Figura 1.5 Comportamento delle microbolle a seconda dell’indice meccanico.
Le microbolle, oltre a riflettere in modo eccellente gli ultrasuoni devono avere caratteristiche tali da permanere per un certo periodo di tempo all’interno del sistema vascolare.
A tale proposito possiamo dire che i fattori condizionanti la persistenza in circolo di un MDC sono:
• Dimensioni delle particelle: permettono il passaggio nella circolazione capillare polmonare e, contemporaneamente, impediscono l’attraversamento del MDC dall’endotelio vasale. Per questo i mezzi di contrasto ecografici vengono definiti come sostanze blood-pool, con completa assenza di fase interstiziale12.

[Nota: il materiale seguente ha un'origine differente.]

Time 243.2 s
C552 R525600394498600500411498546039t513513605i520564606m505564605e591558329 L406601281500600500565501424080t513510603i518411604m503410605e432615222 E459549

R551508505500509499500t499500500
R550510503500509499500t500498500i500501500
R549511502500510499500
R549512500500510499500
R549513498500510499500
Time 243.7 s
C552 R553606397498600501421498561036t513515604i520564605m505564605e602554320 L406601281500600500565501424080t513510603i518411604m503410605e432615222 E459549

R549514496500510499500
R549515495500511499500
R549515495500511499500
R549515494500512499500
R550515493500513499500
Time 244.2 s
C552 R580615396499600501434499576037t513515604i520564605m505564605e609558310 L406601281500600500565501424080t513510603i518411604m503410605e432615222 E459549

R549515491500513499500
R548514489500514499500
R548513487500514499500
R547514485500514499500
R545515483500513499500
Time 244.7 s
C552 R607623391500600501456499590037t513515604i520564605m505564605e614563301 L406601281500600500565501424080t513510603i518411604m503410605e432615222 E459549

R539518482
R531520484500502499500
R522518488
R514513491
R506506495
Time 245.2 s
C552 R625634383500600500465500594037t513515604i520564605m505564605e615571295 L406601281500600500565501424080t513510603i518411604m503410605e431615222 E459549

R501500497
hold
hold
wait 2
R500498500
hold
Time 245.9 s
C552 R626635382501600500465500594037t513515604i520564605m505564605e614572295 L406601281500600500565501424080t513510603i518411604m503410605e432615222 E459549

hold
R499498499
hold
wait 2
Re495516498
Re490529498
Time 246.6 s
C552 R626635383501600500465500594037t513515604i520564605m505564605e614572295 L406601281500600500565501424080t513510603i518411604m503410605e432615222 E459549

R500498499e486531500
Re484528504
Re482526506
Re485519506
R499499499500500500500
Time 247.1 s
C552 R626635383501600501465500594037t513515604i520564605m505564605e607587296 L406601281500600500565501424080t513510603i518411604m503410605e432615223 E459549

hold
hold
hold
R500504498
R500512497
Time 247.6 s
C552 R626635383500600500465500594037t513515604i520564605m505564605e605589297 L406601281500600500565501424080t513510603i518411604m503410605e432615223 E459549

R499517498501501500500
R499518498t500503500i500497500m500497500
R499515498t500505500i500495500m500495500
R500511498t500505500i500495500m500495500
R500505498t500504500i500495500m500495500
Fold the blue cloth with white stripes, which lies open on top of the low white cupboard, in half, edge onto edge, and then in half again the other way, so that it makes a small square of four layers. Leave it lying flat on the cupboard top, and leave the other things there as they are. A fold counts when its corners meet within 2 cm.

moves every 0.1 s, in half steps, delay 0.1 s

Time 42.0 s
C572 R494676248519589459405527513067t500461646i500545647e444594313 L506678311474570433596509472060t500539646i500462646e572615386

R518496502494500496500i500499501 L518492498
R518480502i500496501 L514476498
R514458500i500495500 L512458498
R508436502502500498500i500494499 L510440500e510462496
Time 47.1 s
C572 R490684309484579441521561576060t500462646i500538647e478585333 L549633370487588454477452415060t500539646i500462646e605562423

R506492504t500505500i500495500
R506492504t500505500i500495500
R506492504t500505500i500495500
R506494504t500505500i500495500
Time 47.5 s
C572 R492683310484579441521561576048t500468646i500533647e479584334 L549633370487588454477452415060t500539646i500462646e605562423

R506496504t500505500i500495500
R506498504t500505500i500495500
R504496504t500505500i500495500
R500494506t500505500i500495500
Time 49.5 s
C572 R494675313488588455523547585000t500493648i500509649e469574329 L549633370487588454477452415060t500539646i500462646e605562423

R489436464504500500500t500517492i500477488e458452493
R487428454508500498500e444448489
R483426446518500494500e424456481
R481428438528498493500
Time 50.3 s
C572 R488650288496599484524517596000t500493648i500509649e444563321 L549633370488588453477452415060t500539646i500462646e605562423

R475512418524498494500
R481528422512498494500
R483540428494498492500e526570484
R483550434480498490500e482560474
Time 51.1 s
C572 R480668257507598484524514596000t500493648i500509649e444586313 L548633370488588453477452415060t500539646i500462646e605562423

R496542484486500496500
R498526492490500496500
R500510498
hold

• Caratteristiche della membrana di rivestimento, quali la ricercata scarsa solubilità in acqua, consolidata dal galattosio, la presenza o meno del surfactante che impedisce la diffusione del gas all’ esterno5 e favorisce un abbassamento della tensione superficiale delle microbolle11 ed infine l’elasticità del guscio che permette un maggior modellamento del diametro delle sfere consentendone il comportamento definito “oscillatorio”.
• Caratteristiche del gas contenuto, quali la comprimibilità che permette il comportamento oscillatorio della microbolla, il coefficiente di diffusione e il coefficiente di solubilità (Ostwald) propri del gas e la sua pressione osmotica interna14.
14 T =R!ρ
DCs
in cui si afferma che la sopravvivenza di una microbolla nel sangue (T) è direttamente proporzionale alle sue dimensioni (R2) e alla densità del gas (ρ); inversamente proporzionale alla capacità del gas di diffondere all’esterno attraverso la membrana (D) e alla costante di saturazione del gas nello stesso sangue (Cs)10.
1.3 Acquisizione del segnale in seguito ad infusione del mezzo di contrasto
Dopo infusione endovenosa, i mezzi di contrasto ecograficici aumentano l’ecogenicità del sangue di circa 20 dB.
Questo rinforzo è dose dipendente, infatti l’intensità del segnale è dato dal numero di microbolle moltiplicato per il coefficiente di ecogenicità di ogni singola particella12.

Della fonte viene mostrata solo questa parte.